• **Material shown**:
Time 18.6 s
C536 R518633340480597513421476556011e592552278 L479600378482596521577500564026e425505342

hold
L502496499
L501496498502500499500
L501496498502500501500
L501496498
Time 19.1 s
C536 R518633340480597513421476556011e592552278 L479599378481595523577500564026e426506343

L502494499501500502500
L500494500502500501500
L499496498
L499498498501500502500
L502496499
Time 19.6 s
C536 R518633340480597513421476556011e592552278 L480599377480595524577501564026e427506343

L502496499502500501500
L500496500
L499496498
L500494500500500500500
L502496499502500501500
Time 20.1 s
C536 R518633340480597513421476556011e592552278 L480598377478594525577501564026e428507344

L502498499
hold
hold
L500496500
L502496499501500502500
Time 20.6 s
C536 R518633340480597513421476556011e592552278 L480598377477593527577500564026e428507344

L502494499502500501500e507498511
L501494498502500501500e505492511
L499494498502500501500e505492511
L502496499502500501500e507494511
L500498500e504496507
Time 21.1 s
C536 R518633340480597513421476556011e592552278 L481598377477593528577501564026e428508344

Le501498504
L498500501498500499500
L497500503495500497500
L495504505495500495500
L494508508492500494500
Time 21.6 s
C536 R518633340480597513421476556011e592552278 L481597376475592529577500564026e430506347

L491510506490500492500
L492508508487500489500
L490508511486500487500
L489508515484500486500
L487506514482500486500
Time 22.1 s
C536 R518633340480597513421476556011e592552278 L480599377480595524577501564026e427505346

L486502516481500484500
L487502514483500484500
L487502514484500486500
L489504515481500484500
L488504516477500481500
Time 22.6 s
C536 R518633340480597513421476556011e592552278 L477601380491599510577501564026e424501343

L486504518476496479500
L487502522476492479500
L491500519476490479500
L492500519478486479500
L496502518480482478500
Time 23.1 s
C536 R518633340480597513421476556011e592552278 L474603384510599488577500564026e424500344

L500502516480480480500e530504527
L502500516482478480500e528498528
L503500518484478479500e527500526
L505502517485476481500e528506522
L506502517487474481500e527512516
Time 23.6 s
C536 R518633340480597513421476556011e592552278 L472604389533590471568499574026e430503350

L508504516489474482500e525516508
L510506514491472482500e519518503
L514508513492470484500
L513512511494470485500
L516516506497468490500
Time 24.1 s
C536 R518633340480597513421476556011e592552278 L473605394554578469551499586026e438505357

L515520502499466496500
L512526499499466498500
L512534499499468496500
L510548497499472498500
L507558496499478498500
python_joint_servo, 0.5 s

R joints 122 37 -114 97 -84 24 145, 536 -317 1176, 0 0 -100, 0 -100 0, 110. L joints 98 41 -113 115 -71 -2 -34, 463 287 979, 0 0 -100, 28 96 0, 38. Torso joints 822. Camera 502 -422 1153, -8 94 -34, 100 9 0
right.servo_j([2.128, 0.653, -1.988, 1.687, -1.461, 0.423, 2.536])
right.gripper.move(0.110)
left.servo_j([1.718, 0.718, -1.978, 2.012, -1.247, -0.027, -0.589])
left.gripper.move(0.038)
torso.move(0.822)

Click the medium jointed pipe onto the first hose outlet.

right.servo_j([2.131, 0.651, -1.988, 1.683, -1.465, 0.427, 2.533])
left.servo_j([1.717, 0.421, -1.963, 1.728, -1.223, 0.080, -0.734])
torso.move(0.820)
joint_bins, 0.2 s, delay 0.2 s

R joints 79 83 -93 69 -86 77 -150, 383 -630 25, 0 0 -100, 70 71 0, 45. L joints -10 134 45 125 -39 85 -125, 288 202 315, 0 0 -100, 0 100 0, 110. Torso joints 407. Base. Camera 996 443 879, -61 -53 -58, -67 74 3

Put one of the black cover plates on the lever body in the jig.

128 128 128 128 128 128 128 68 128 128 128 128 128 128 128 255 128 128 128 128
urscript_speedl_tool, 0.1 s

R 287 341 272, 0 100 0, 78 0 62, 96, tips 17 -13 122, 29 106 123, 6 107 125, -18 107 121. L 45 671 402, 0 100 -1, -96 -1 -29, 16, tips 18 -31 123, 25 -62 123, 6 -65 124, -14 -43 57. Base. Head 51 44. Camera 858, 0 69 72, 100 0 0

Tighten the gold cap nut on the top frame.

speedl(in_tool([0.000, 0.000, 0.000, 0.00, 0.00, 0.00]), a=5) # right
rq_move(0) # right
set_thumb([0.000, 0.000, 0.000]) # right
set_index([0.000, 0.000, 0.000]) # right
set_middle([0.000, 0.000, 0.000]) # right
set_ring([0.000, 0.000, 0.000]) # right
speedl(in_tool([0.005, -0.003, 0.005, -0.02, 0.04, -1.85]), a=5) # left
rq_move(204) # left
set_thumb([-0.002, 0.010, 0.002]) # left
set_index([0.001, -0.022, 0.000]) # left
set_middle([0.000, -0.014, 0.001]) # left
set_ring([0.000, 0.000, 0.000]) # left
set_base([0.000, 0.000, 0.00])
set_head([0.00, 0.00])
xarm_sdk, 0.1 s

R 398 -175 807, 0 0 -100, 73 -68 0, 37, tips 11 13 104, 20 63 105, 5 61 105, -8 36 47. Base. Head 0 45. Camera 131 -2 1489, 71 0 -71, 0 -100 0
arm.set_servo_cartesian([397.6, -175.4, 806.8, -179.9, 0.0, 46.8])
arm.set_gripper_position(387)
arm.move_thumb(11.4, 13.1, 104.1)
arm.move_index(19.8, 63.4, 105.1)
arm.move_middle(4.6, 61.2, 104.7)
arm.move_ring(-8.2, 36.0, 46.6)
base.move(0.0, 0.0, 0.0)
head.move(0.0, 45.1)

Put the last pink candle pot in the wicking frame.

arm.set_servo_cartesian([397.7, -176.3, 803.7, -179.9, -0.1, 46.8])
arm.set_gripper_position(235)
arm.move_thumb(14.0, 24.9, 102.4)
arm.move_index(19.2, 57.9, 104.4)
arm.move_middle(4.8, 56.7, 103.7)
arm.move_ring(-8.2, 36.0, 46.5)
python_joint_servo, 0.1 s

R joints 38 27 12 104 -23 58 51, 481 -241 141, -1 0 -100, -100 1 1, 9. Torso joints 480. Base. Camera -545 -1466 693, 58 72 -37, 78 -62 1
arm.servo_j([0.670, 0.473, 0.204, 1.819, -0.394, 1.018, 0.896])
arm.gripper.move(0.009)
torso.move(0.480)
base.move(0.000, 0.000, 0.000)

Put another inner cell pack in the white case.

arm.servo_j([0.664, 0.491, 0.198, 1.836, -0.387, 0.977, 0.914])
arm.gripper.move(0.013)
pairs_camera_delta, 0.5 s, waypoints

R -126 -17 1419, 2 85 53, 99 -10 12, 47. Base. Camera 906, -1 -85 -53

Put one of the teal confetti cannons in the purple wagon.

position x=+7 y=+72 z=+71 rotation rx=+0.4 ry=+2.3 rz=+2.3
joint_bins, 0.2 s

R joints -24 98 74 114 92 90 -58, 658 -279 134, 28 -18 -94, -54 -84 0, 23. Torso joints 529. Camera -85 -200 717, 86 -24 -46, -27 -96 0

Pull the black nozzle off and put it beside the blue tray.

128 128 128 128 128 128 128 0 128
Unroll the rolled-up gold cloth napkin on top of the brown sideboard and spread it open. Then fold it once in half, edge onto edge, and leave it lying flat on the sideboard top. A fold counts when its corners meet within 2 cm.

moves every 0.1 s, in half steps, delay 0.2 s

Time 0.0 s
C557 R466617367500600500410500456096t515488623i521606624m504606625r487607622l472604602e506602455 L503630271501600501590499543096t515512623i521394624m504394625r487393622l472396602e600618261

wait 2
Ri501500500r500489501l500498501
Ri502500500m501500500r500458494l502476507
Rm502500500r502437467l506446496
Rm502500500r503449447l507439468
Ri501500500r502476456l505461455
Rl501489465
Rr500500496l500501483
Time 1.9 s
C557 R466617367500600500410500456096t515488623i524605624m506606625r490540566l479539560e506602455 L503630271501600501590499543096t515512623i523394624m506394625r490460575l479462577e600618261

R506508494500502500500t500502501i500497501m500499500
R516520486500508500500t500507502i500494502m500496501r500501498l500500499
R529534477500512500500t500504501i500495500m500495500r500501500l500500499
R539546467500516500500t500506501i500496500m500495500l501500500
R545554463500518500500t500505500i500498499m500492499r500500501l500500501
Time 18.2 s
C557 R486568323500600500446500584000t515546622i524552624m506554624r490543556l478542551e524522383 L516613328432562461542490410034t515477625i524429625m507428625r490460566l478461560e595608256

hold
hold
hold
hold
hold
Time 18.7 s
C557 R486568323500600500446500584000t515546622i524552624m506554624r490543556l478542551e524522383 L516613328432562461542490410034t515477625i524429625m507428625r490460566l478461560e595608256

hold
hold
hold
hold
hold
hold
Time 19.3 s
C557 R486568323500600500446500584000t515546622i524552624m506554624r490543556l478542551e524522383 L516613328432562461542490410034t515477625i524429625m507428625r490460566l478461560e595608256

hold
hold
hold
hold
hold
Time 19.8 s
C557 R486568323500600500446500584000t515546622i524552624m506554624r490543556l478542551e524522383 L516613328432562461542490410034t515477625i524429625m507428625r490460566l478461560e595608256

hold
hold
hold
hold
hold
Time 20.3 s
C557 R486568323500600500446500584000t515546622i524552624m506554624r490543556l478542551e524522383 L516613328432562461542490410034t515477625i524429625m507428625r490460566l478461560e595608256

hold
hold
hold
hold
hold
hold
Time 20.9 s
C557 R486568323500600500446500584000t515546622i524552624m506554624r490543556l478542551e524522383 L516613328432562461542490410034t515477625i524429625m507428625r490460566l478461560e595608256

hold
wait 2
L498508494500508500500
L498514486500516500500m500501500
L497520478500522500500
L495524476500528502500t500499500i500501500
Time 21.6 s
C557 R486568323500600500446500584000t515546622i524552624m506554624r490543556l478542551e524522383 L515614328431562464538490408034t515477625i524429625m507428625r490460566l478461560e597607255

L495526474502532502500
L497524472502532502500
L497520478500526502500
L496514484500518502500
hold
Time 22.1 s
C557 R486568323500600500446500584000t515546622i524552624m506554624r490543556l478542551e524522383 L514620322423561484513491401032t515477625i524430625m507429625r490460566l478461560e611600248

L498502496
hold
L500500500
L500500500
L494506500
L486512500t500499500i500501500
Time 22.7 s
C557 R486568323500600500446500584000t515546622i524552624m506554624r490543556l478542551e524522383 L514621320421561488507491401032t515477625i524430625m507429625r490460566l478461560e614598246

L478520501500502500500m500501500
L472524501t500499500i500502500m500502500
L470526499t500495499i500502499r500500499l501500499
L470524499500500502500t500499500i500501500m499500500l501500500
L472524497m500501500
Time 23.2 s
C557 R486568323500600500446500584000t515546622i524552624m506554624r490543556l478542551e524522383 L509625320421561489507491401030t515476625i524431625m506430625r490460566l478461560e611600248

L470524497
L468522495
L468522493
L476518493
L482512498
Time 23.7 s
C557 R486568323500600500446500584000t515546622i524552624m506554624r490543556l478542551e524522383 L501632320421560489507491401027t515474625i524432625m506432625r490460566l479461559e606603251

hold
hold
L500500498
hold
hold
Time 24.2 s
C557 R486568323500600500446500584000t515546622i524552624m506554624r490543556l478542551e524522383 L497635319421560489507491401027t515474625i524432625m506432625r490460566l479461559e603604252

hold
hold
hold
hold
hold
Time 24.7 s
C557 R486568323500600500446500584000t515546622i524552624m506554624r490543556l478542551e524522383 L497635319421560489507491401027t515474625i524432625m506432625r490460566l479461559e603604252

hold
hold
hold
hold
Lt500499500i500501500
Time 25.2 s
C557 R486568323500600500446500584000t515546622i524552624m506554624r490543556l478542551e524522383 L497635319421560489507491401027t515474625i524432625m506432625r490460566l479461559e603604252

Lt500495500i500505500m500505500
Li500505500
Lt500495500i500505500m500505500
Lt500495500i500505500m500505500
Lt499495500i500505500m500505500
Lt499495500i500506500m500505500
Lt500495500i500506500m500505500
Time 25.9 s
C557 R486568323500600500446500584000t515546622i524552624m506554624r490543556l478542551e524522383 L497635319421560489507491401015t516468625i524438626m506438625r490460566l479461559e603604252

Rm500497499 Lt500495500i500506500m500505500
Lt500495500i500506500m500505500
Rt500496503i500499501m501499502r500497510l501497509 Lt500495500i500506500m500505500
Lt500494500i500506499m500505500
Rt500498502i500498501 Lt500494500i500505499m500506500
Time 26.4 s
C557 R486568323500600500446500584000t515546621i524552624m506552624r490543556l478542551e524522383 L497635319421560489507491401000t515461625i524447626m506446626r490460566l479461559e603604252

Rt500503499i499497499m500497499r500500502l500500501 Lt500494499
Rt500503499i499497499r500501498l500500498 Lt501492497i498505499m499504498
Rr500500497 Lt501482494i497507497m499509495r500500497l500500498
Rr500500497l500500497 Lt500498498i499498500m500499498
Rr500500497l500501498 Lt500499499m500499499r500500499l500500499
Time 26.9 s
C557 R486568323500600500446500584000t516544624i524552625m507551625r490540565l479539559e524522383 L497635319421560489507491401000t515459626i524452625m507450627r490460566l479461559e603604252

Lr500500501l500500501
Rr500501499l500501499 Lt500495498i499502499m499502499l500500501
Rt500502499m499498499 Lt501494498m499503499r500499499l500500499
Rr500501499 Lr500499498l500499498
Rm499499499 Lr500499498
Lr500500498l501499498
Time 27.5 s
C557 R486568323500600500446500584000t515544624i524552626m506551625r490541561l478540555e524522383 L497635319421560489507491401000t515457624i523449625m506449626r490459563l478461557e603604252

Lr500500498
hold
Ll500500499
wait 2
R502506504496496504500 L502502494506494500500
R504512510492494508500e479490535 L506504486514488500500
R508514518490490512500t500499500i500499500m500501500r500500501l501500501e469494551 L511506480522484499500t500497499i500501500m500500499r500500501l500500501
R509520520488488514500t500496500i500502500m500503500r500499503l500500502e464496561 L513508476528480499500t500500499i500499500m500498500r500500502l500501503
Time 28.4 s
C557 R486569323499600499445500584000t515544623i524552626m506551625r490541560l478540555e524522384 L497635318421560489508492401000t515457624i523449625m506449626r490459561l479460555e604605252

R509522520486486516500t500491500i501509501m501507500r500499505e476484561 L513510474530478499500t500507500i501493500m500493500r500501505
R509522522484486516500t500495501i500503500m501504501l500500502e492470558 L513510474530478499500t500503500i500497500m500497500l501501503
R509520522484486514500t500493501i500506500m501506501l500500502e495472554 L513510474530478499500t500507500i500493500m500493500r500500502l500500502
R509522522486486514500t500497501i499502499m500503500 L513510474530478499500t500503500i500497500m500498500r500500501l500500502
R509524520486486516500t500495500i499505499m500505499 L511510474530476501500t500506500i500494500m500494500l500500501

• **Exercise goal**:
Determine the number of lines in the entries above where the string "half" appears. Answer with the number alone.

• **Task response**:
2